O poema representa, assim, uma quebra radical com a tradição que chegara até ali, com todos os cânones literários e com a forma de se escrever poesia. Mallarmé se liberta das amarras da forma (e mesmo conceituais) para expressar de maneira mais direta o que jaz na profundeza da alma. A morte (talvez simbolizada pelo gigantesco JAMAIS no meio do texto), o desespero humano em meio ao naufrágio – podemos pensar aqui no fim das certezas culturais e teológicas, que Nietzsche chamara de a morte de Deus -, a vã tentativa de impor ordem ao caos, que é o que faz nosso pensamento.

É, ademais, um poema sobre o desespero individual perante o absurdo e sobre a ilusão do tempo e do sentido na vida. Bloch traça também relações com a própria vida do poeta, que são interessantes, além de uma sugestiva hipótese de que a composição de ‘Un coup de dés’ tenha sido influenciada pelo advento do cinema e dos irmãos Lumière.

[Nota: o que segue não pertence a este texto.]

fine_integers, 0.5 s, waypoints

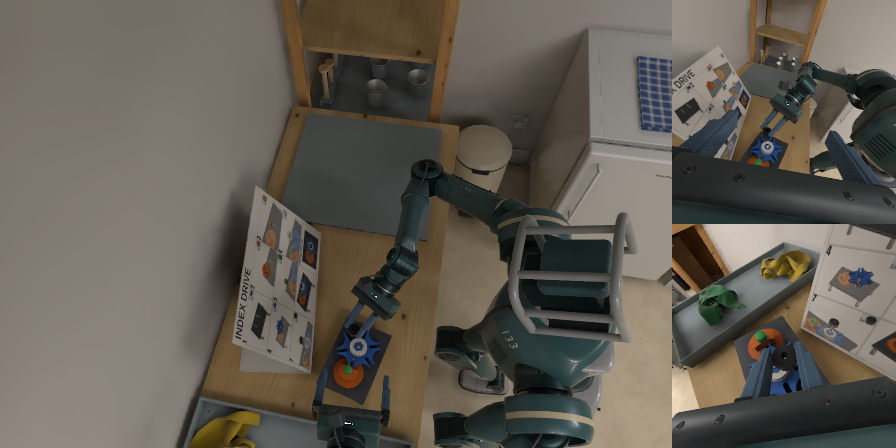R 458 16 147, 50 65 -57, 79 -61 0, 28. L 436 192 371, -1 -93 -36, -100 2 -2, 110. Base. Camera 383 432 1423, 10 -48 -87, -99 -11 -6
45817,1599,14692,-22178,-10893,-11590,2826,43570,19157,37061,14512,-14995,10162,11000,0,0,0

Curiosamente – e diferentemente de tantos outros poetas – a vida de Mallarmé foi regrada e pacata. Embora menos famoso que seu quase contemporâneo Baudelaire, ele se tornou célebre já em seu tempo pelos salões de terça-feira, nos quais recebia a nata da classe artística francesa de sua época (como Verlaine, André Gide, Degas). Assim, o impacto de sua poesia foi enorme, continuando nas gerações que se lhe seguiram.

Bloch traça uma enorme teia de artistas e criadores influenciados pelo poema revolucionário de Mallarmé, mas exagera o ponto. Sem dúvida, ele teve muitas repercussões no fazer artístico dos europeus, mas ver nele um precursor da teoria da relatividade e até da internet é demais para nossa credulidade. Sem dúvida, há elementos que fazem uma perfeita analogia com a relatividade, e pode-se mesmo falar de um hipertexto (de modo que certas palavras fazem referência a outras em outras páginas), mas falar de uma influência causal beira o inacreditável. Por mais que queiramos recuperar a honra perdida da poesia, esse não é o caminho.

O que é o caminho, e isso Bloch faz muito bem, é o de nos recontextualizar com um importante movimento literário e nos colocar para ler e analisar uma obra-prima de nossa tradição recente. Mallarmé pode não ter criado a modernidade, mas certamente foi uma peça em nosso aprendizado sobre como pensá-la e senti-la. Reconectar-se à poesia é redescobrir espaços da alma que raramente ousamos explorar. Mallarmé é uma janela aberta para essa nova visão.